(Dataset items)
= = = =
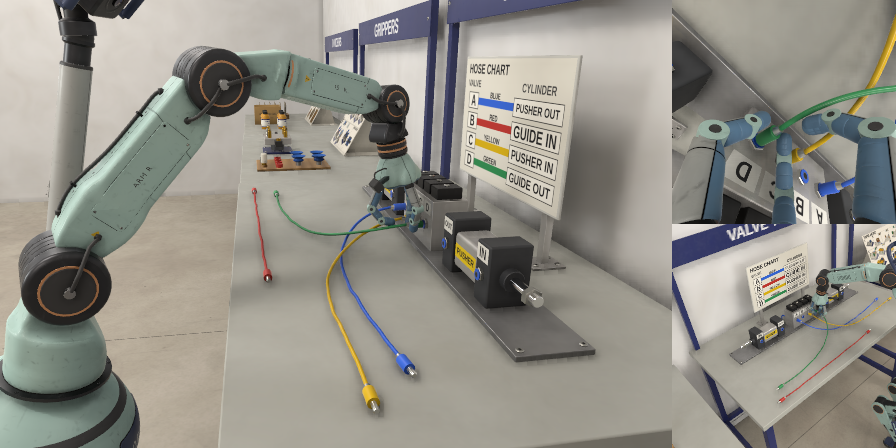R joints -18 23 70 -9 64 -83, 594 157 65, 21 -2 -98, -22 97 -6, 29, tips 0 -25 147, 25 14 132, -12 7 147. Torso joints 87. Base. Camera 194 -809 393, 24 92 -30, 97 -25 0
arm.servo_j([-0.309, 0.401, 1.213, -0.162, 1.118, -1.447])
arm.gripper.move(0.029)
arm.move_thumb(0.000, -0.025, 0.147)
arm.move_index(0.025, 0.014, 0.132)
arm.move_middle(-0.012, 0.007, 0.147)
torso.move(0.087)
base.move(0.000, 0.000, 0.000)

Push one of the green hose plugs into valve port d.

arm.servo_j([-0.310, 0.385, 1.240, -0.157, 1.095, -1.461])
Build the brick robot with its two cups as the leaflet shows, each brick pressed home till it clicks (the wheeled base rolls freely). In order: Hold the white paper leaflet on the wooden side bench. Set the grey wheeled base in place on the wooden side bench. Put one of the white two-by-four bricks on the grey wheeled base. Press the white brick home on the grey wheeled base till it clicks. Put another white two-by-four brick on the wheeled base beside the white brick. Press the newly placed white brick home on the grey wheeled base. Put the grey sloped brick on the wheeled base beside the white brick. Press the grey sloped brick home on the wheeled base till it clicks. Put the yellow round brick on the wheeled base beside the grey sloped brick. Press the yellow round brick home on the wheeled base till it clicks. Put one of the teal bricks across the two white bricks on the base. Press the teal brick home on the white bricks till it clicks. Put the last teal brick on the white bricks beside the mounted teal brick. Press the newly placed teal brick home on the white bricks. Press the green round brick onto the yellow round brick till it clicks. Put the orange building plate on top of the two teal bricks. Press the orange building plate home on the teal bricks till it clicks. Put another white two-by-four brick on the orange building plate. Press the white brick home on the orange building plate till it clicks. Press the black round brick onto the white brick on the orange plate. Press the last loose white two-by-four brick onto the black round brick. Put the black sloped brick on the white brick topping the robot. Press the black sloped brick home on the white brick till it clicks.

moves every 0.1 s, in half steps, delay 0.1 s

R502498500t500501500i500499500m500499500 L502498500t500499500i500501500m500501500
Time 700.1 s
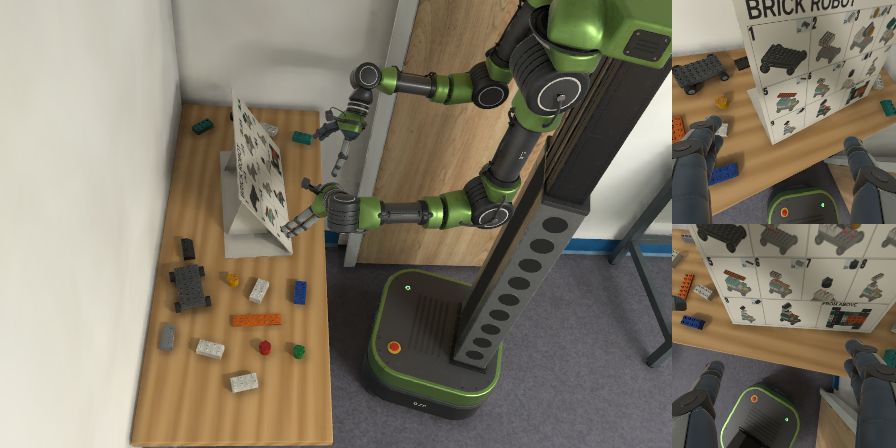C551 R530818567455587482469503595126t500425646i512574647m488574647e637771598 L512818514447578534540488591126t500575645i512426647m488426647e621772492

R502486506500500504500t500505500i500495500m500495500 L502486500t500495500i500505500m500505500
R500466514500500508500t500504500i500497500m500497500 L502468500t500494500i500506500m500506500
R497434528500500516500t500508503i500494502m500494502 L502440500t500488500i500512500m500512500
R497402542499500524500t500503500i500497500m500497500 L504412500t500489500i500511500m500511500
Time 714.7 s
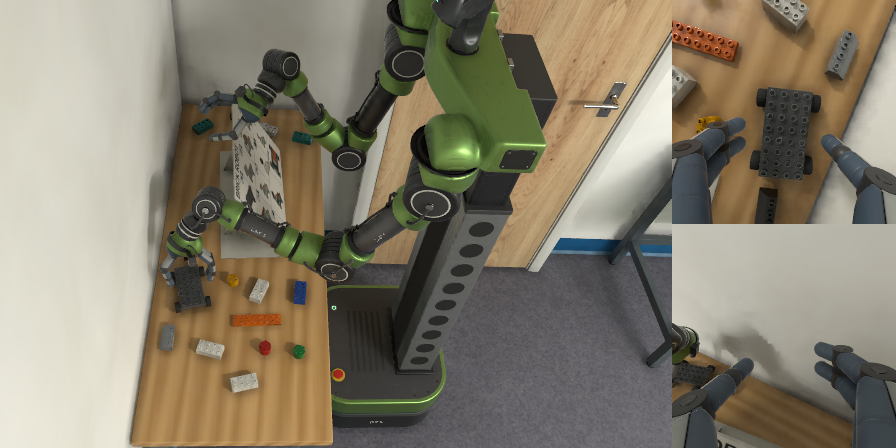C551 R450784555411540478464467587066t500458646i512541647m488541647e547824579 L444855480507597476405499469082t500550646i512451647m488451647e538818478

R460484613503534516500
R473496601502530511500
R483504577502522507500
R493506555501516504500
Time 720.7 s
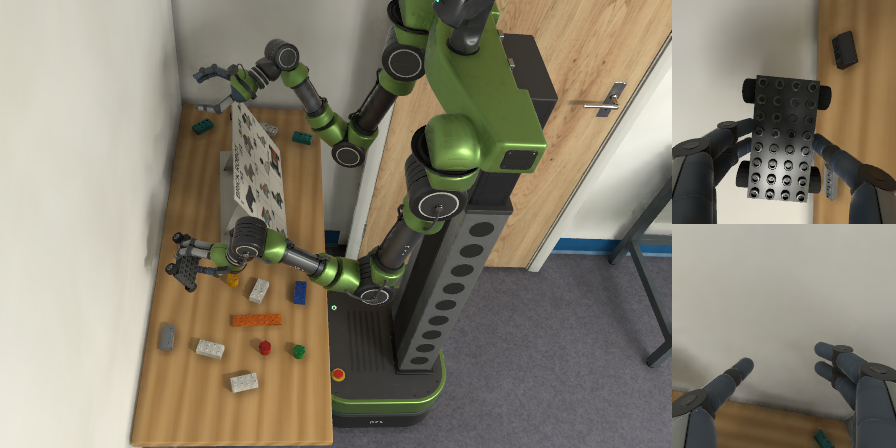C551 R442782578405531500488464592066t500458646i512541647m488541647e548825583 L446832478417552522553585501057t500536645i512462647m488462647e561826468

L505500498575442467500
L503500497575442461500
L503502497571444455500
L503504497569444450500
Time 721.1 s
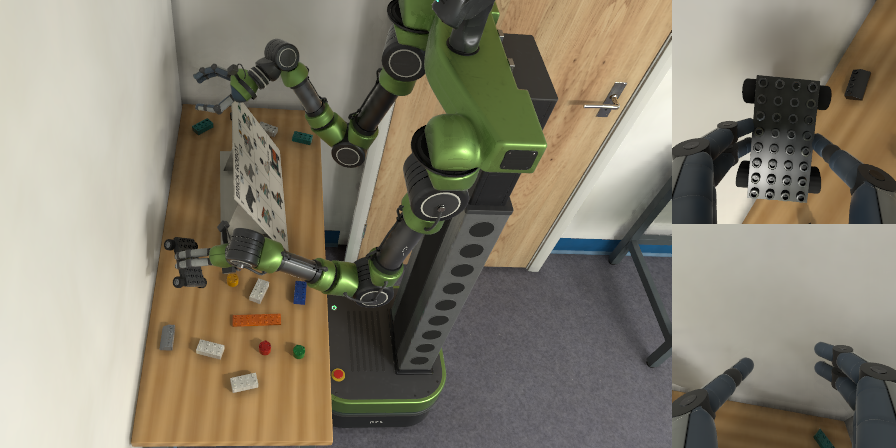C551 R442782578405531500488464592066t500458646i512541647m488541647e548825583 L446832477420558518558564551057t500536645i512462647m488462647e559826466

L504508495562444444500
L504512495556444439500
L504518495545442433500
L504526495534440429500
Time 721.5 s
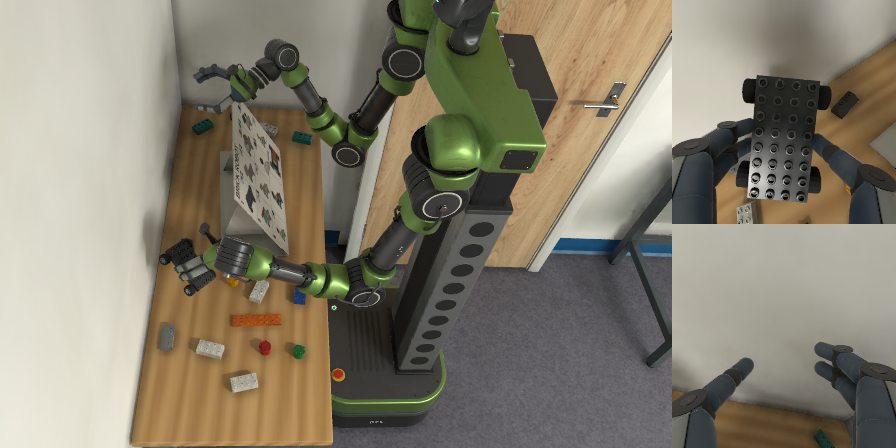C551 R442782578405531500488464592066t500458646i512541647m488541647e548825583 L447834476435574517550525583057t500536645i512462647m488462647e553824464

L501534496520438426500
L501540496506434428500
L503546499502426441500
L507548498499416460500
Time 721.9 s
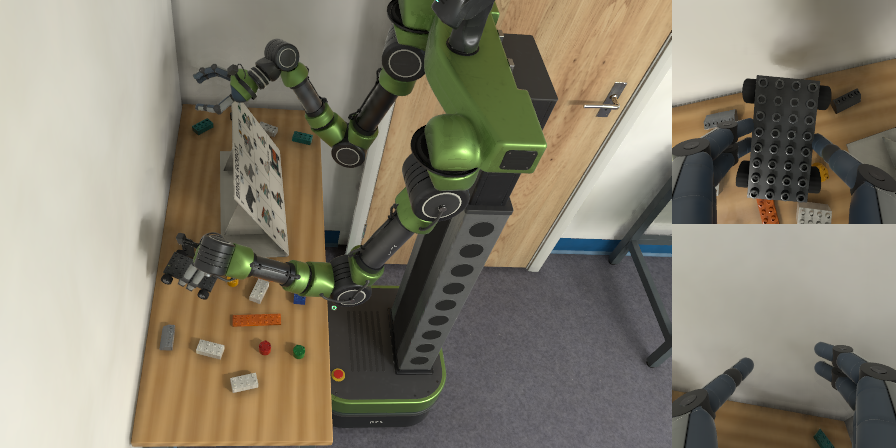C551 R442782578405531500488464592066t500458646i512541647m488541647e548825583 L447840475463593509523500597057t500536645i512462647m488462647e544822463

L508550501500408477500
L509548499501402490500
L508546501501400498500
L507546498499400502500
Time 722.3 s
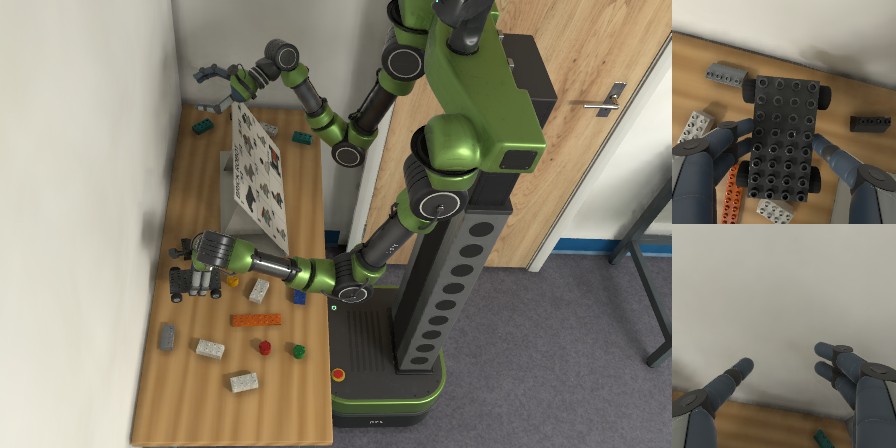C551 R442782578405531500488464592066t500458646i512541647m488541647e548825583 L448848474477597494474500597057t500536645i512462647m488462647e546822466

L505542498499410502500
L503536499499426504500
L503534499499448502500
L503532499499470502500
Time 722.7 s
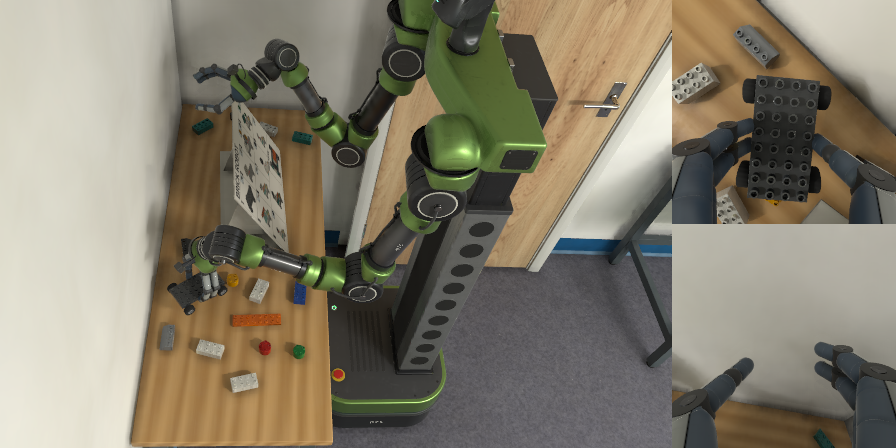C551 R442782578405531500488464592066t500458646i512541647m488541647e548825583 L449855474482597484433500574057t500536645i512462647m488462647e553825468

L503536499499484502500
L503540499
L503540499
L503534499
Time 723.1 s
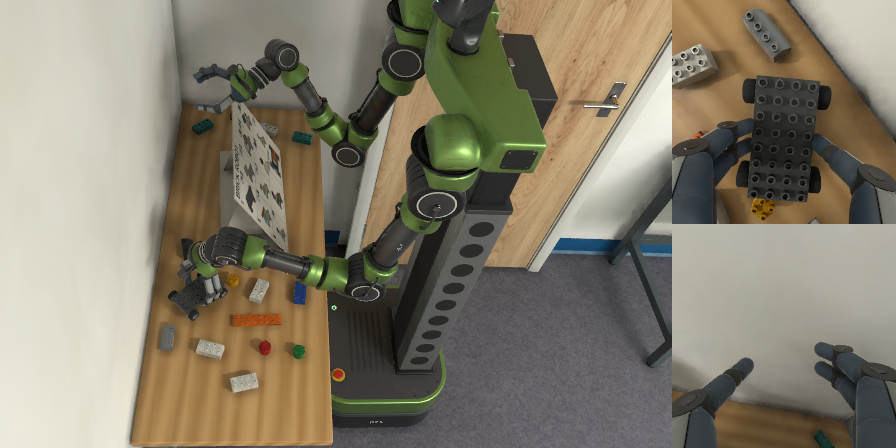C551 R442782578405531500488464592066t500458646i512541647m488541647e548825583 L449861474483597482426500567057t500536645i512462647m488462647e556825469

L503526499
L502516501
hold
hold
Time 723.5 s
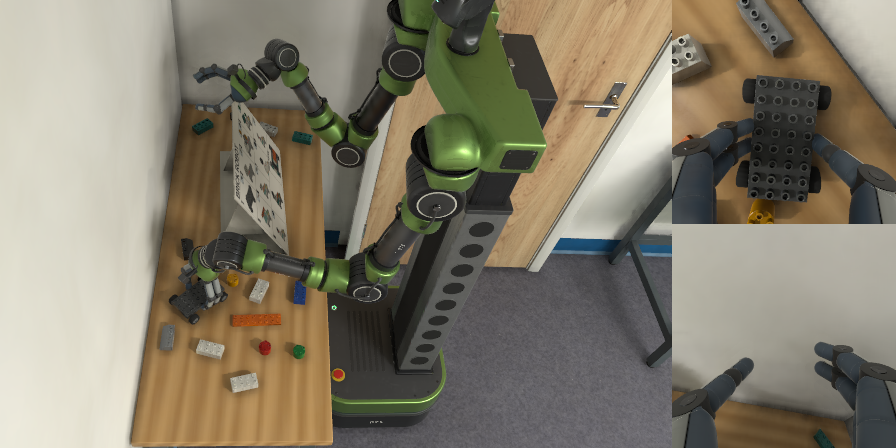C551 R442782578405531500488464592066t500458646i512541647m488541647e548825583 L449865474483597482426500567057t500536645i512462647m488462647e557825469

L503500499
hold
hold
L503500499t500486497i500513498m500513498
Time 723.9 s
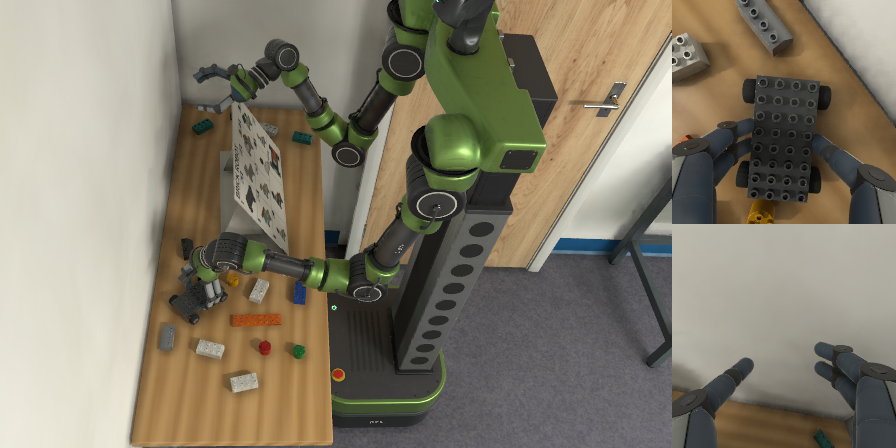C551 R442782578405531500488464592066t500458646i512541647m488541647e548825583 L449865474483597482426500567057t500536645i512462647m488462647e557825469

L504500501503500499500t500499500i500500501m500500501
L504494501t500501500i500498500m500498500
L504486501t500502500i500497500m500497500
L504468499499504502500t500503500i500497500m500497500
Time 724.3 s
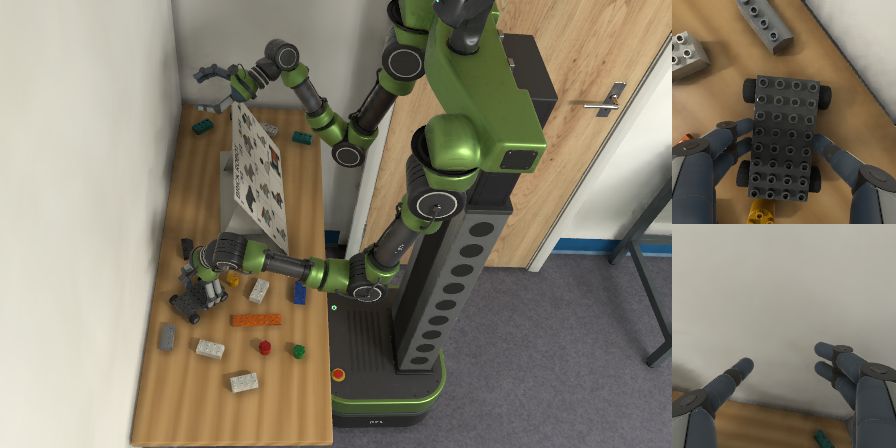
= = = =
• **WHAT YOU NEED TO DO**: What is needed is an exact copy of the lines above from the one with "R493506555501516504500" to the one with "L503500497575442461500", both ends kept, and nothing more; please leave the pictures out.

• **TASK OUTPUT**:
R493506555501516504500
Time 720.7 s
C551 R442782578405531500488464592066t500458646i512541647m488541647e548825583 L446832478417552522553585501057t500536645i512462647m488462647e561826468

L505500498575442467500
L503500497575442461500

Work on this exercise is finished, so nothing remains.